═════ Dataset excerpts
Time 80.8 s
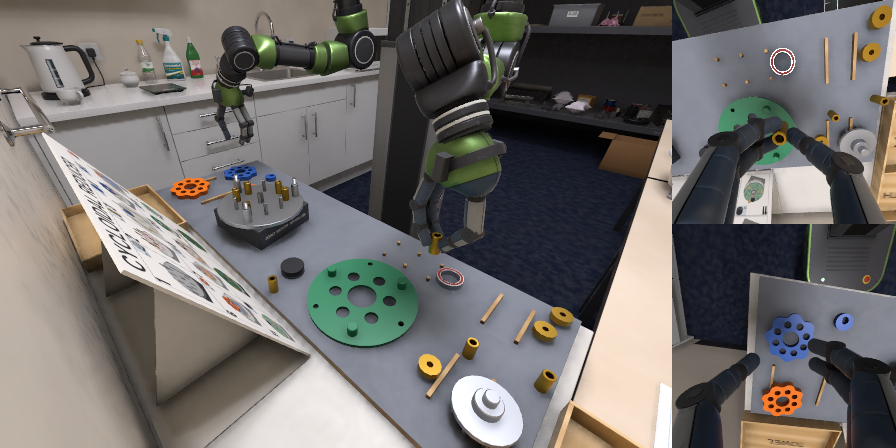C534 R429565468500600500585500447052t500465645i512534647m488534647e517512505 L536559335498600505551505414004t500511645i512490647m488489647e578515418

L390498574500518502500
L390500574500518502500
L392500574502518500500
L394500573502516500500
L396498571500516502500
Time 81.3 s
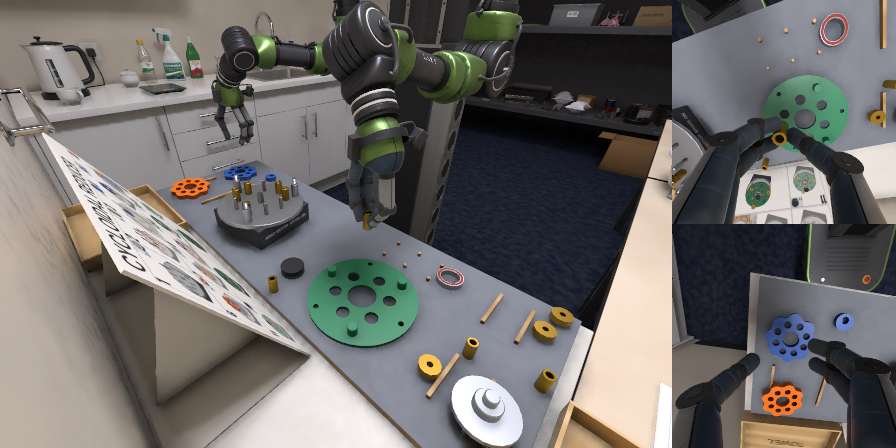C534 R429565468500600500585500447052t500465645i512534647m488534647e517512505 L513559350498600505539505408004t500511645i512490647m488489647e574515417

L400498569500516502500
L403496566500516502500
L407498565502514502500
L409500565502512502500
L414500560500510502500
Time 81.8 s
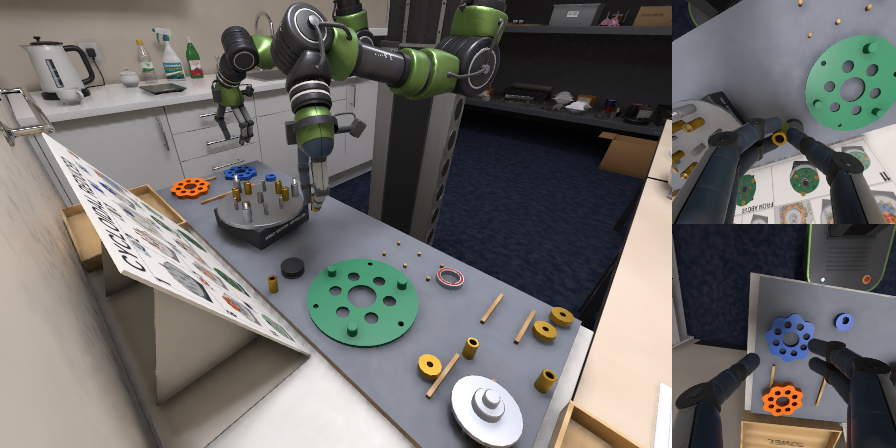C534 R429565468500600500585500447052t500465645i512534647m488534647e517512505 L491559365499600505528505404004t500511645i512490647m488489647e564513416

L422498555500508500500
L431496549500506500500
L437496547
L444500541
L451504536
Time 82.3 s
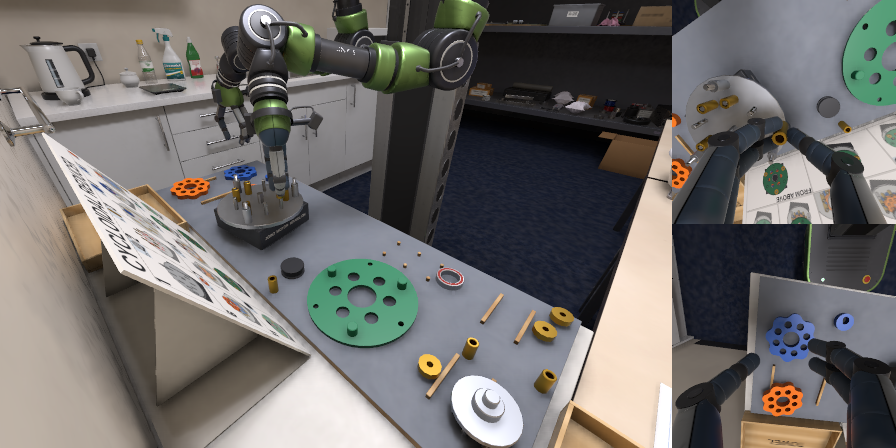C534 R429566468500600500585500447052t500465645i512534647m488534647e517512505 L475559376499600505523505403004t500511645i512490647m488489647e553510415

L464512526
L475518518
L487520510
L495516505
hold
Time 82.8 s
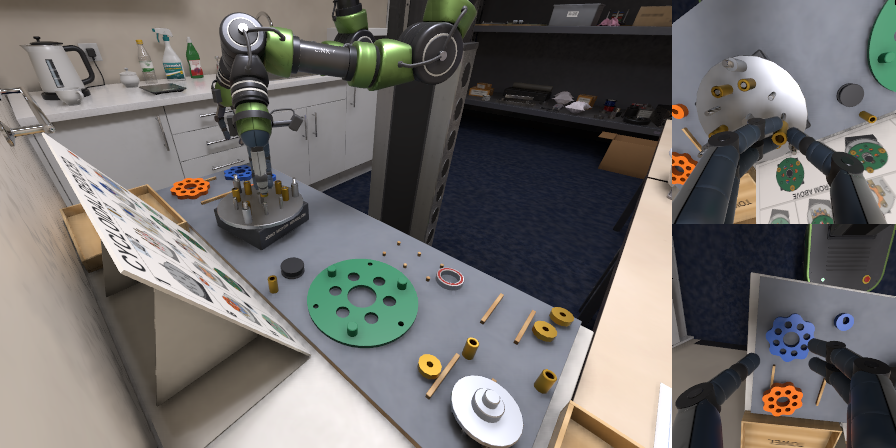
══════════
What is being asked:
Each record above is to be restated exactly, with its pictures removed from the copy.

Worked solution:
Time 80.8 s
C534 R429565468500600500585500447052t500465645i512534647m488534647e517512505 L536559335498600505551505414004t500511645i512490647m488489647e578515418

L390498574500518502500
L390500574500518502500
L392500574502518500500
L394500573502516500500
L396498571500516502500
Time 81.3 s
C534 R429565468500600500585500447052t500465645i512534647m488534647e517512505 L513559350498600505539505408004t500511645i512490647m488489647e574515417

L400498569500516502500
L403496566500516502500
L407498565502514502500
L409500565502512502500
L414500560500510502500
Time 81.8 s
C534 R429565468500600500585500447052t500465645i512534647m488534647e517512505 L491559365499600505528505404004t500511645i512490647m488489647e564513416

L422498555500508500500
L431496549500506500500
L437496547
L444500541
L451504536
Time 82.3 s
C534 R429566468500600500585500447052t500465645i512534647m488534647e517512505 L475559376499600505523505403004t500511645i512490647m488489647e553510415

L464512526
L475518518
L487520510
L495516505
hold
Time 82.8 s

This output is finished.